Why Is A Query Slow?

by Szymon LipiƄski

A couple of days ago a colleague of mine had quite a normal problem. A query was slow. The whole application was written in Java, using Hibernate, all the tables were really small.

There were about 30 rows in one table. 10 rows in another. One small join. One call of a PostGIS function.

The query took several seconds to return just about 20 rows. Quite bad.

My first try was of course checking how much time the query runs. The problematic time of a couple of seconds was the time the application needed for getting the data. This was not the time needed by database. Sometimes they differ a lot, so that was my first idea.

We changed the log_min_duration_statement to 0 in the postgresql.conf to log all the queries, even the shortest ones. Then we run the application and had a bunch of other queries in the log. We found the proper query, rerun that with EXPLAIN ANALYZE… and the query finished after 50 ms.

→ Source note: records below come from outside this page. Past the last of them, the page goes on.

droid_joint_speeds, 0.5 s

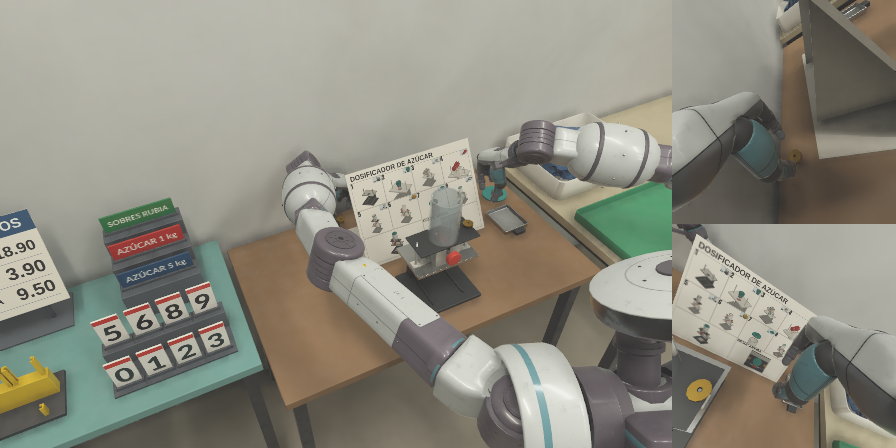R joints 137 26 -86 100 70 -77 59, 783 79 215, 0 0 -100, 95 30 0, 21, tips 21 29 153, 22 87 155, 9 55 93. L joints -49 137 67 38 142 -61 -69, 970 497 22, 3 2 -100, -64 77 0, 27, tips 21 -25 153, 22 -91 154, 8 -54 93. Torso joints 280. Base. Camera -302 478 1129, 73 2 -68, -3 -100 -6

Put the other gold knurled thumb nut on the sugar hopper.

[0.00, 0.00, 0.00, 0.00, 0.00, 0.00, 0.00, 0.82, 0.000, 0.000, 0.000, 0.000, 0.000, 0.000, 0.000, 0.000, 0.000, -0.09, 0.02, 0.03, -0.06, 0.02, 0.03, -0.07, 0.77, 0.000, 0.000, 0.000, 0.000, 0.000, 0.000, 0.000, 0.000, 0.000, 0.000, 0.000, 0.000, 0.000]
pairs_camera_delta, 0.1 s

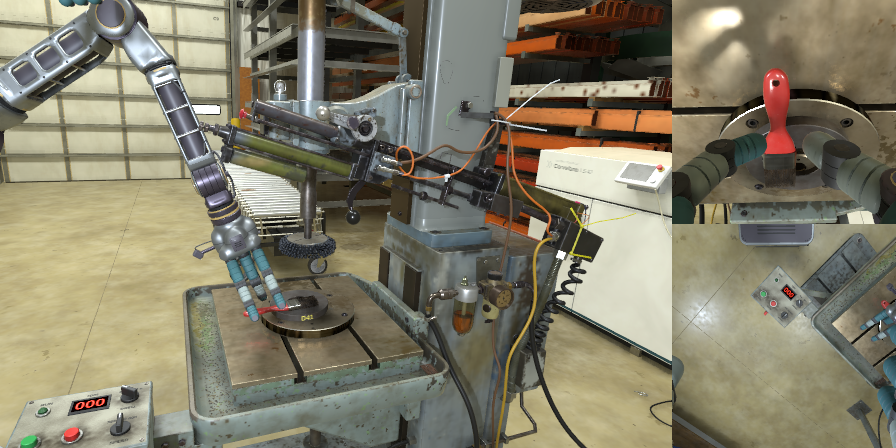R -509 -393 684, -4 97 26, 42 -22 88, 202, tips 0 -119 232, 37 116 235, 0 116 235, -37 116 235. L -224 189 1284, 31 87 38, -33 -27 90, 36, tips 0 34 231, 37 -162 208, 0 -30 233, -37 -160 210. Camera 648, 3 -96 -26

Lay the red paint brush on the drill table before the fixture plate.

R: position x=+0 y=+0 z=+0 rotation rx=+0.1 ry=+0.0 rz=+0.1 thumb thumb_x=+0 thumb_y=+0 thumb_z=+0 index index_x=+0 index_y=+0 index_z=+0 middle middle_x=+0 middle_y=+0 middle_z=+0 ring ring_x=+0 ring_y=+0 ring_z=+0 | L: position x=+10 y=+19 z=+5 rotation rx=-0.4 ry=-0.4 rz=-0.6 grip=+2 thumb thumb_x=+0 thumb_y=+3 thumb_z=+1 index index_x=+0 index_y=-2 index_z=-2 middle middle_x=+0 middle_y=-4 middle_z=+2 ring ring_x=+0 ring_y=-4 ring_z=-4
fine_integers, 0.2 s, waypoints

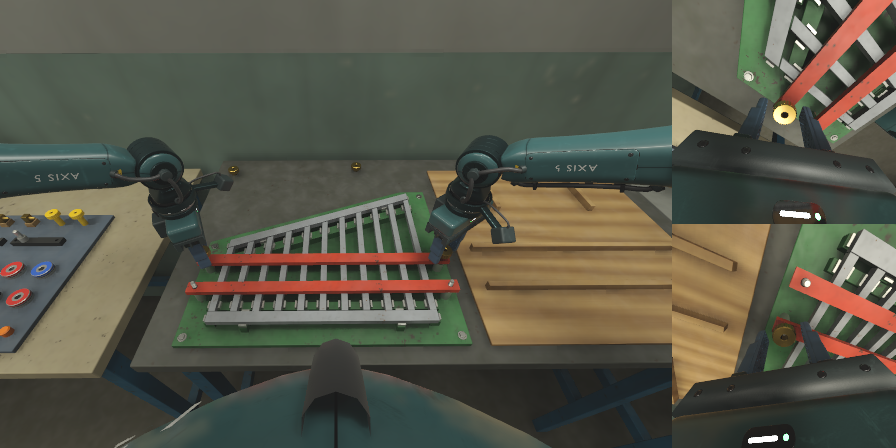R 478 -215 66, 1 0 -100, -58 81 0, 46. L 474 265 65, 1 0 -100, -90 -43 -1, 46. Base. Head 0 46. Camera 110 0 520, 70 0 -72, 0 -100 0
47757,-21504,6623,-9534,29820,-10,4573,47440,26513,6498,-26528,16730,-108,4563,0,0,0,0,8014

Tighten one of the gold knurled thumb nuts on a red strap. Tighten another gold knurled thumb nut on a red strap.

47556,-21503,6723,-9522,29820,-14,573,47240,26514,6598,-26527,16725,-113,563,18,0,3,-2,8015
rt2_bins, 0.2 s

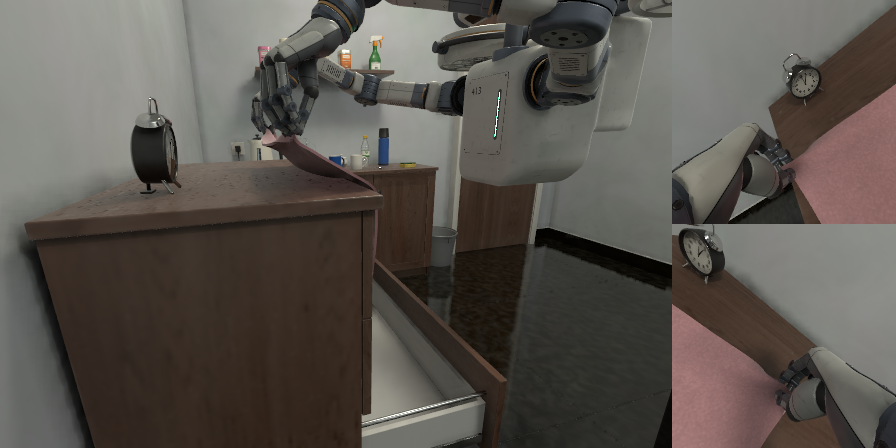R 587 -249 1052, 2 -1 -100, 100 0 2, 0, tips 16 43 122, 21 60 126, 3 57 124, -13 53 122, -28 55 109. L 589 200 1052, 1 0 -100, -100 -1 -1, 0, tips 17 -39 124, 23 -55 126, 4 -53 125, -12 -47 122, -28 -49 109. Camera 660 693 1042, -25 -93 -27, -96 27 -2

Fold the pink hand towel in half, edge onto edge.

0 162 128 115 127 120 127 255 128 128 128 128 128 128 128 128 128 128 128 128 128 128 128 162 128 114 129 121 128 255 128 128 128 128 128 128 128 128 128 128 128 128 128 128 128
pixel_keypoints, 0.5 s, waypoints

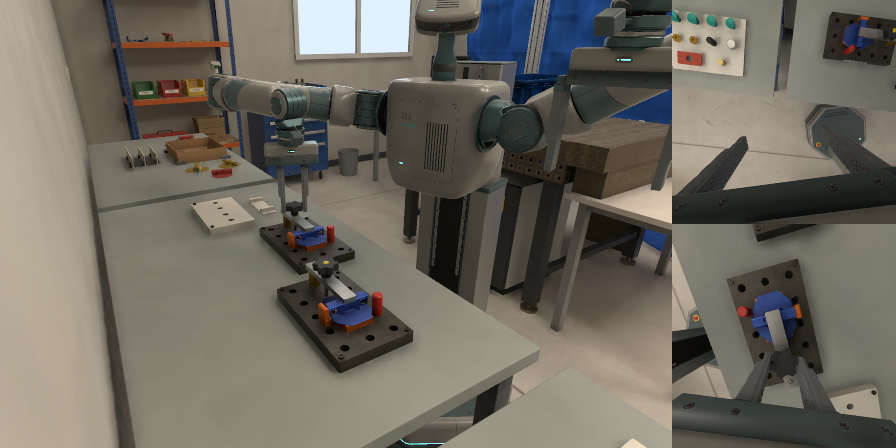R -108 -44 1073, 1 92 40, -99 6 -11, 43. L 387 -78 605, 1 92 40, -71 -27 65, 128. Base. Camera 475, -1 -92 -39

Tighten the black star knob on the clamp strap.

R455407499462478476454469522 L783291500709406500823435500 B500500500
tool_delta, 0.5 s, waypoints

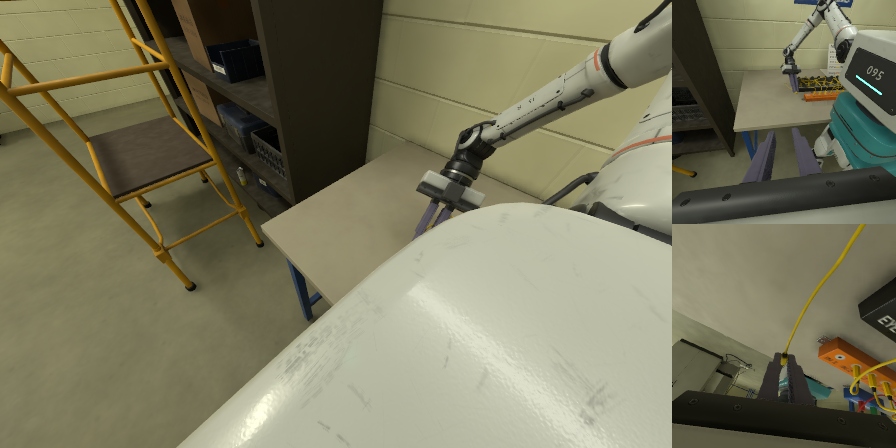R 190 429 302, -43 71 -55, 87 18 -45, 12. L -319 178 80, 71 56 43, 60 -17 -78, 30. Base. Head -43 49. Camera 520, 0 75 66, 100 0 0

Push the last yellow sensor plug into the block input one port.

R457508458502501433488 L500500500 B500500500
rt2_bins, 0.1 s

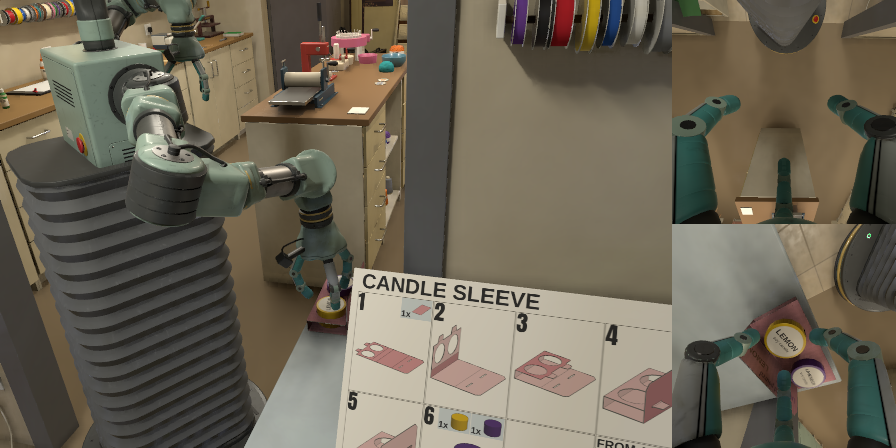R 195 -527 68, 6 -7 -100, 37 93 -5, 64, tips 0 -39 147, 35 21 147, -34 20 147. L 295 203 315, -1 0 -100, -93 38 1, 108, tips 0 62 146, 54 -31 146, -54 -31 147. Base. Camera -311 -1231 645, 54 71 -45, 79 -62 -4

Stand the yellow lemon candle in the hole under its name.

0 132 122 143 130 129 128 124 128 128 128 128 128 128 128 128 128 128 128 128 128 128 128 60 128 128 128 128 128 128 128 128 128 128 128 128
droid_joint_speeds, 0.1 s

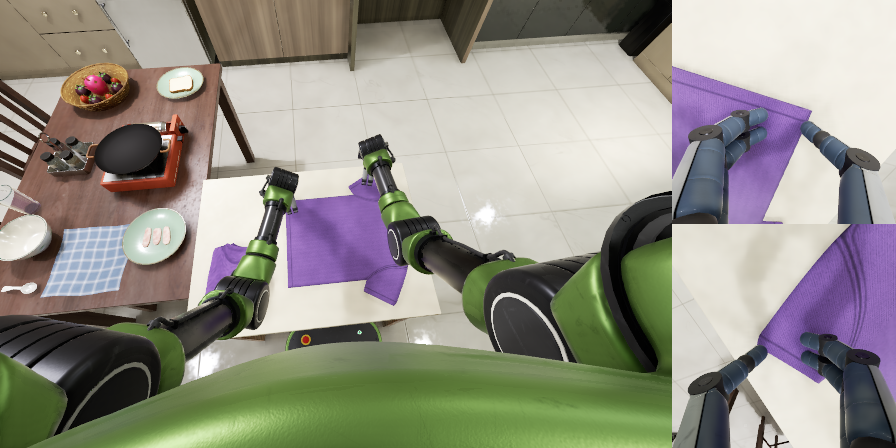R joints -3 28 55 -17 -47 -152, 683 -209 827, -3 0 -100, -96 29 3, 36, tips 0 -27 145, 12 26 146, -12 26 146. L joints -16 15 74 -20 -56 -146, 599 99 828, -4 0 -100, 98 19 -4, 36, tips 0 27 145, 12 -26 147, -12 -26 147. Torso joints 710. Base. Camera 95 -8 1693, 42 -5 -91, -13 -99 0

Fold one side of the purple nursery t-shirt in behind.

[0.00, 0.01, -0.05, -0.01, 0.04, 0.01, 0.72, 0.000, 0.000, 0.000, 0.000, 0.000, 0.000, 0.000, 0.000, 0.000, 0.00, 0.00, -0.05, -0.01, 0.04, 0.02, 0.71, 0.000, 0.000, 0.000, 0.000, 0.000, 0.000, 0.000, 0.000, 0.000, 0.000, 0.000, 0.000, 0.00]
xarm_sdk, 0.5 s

It just confirmed my assumptions. The query was fast.

What was slow then? The query was fast, downloading the selected data was slow.

It turned out that the 30 geometries in the table were quite huge, something like a couple of megabytes for each. The problem was not with the query, but with the speed of downloading the data.

Too often programmers think that adding an index to a database makes that database faster (in fact it makes it slower but I will write about that another time).

The index should be added when needed, after careful checking what the real problem is.